Période très dure pour l’Empire romain, le IIIe siècle de notre ère le voit être assailli par des ennemis externes de plus en plus organisés et puissants, alors même que les problèmes internes de Rome s’accentuent. Toutefois cette période n’est pas synonyme d’effondrement et l’Empire connut encore de très belles éclaircies et sut relever la tête. Voyons donc quelle était l’armée de ce IIIe siècle, dont les problèmes sont essentiellement d’ordre militaire.
Les migrations barbares:

Le « terrible IIIe siècle », comme on le surnomme souvent, l’a surtout été en raison de la forte pression des différents peuples barbares sur les frontières de l’Empire. En effet, pour des raisons encore mal connues (surpopulation? raréfaction de la nourriture? volonté de conquête de nouvelles terres? un peu tout à la fois?), les peuples d’Asie (tels les Huns) se mirent en marche vers l’ouest. Ce faisant il poussèrent en avant les autres peuplades, d’Europe de l’est et d’Europe centrale. Par cette simple pression, ces peuples parvinrent de manière bien plus importante qu’avant au contact de Rome. Or ces derniers sont d’autant moins maîtrisables qu’ils sont très nombreux, voire très morcelés, et surtout mal distingués par les Romains qui n’ont pas anticipé ni compris ces migrations.

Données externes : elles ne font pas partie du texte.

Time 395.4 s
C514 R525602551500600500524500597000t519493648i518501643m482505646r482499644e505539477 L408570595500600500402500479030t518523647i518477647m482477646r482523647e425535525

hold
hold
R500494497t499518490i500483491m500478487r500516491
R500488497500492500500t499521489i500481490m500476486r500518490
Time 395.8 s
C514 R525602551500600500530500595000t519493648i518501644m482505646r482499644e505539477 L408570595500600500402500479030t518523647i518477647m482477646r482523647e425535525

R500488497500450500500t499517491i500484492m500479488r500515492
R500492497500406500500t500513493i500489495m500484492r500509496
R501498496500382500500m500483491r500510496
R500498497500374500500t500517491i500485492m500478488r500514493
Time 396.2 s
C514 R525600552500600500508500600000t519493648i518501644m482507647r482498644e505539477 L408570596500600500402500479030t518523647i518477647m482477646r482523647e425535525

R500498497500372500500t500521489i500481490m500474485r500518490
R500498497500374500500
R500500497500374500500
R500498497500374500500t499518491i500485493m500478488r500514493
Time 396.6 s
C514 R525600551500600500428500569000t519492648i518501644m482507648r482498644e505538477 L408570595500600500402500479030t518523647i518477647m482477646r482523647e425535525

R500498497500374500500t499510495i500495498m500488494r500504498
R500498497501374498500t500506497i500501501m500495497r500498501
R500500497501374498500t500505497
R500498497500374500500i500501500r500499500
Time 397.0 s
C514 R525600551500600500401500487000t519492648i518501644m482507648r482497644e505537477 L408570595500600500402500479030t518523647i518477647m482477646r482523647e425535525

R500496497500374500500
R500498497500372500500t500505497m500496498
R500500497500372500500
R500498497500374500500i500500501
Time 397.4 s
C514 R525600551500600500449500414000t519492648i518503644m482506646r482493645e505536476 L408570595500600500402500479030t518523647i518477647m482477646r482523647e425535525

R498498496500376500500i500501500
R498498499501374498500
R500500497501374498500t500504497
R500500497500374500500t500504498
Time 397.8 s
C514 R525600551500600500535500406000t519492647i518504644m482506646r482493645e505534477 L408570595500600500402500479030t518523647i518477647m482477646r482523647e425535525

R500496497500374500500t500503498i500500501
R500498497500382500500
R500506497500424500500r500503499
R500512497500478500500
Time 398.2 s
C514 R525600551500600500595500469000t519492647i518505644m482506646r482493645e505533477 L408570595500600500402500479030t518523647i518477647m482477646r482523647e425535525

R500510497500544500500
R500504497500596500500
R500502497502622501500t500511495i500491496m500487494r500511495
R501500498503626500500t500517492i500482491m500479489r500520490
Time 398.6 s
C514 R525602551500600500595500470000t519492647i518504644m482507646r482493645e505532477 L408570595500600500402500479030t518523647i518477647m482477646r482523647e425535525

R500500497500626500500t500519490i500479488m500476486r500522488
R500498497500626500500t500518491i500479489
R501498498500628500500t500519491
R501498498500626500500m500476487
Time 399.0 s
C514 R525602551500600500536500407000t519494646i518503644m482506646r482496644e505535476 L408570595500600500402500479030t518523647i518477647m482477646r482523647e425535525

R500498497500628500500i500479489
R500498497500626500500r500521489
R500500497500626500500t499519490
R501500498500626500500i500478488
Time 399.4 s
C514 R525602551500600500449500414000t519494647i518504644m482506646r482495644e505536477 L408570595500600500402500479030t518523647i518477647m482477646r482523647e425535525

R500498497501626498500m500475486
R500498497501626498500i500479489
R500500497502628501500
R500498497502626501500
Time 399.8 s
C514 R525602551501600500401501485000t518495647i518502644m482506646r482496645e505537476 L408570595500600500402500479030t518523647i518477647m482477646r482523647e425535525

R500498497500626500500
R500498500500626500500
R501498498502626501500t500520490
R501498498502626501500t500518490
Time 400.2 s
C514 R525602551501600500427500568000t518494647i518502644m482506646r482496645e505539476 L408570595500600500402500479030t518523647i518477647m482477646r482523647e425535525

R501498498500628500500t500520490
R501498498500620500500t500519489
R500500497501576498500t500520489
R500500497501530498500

Ils désignent encore leurs voisins remuants sous les titres génériques et dépassés de GermainsScythes,. Or nous parlons des ramifications des Francs, des Alamans, Goths (qui migrent depuis la Baltique vers la mer Noire), Juthunges, Bructères, Hermundures, Quades, Marcomans, Sarmates (Iazyges et Roxolans) etc. La liste est très longue et ce ne sont là que quelques exemples! De plus, en Orient, la menace se rallume en 226 alors que la faible dynastie Parthe de l’actuel Iran (les Arsacides) sont remplacés par les belliqueux Sassanides (des Perses). Et ceci n’est qu’une très courte description de mouvements forts complexes. On les résumera en une ligne: dorénavant Rhin, Danube et Orient étaient menacés en même temps. Dès l’Antiquité, il n’est jamais bon de se battre sur deux fronts à la fois, qui plus est lorsqu’ils sont très éloignés les uns des autres.

Buste de Caracalla, musée du Louvre. Crédits photo: wikipédia.

Des guerres davantage défensives et simultanées:

Face à tout ce qui vient de vous être décrit, Rome dut s’adapter et les guerres qu’elle mena prirent un tour autrement plus défensif et simultané que durant les années de la  pax romana . Bien sûr cela ne veut toutefois pas dire que l’Empire a perdu pour toujours l’initiative: les guerres de l’empereur Septime Sévère en Orient (contre les Parthes) et en Bretagne (= Grande-Bretagne, qu’il avait voulu enfin conquérir au delà du mur d’Hadrien), l’expédition orientale de son fils Caracalla sont là pour le prouver. En effet c’est bien Rome qui est à l’origine de ces conflits et elle sait encore conquérir, passer à l’attaque. Mais, en règle générale, le IIIe siècle voit Rome affronter des raids barbares de plus en plus puissants, et ce d’autant plus que ces peuples se liguent en vastes coalitions. Ainsi la ligue des Alamans est attestée en pour la première fois en 212 et elle doit à Caracalla son titre d’Alamanicus (« le vainqueur des Alamans ») . Il en existe bien d’autres, car ces peuples, poussés en avant par l’avancée de voisins plus orientaux, se pressent contre la zone-frontière de Rome, le limes. Leurs attaques s’intensifiant, l’Empire dut même harmoniser sa frontière, et abandonnant par exemple les champs Décumates, cette région-tampon située entre Rhin et Danube. Pire encore Aurélien fait évacuer la Dacie, seule province romaine au nord du Danube (peu ou prou l’actuelle Roumanie, conquise par Trajan) et qui de, tête de pont vers de futures conquêtes, était devenue un saillant intenable… Car présentant trois cotés à l’ennemi.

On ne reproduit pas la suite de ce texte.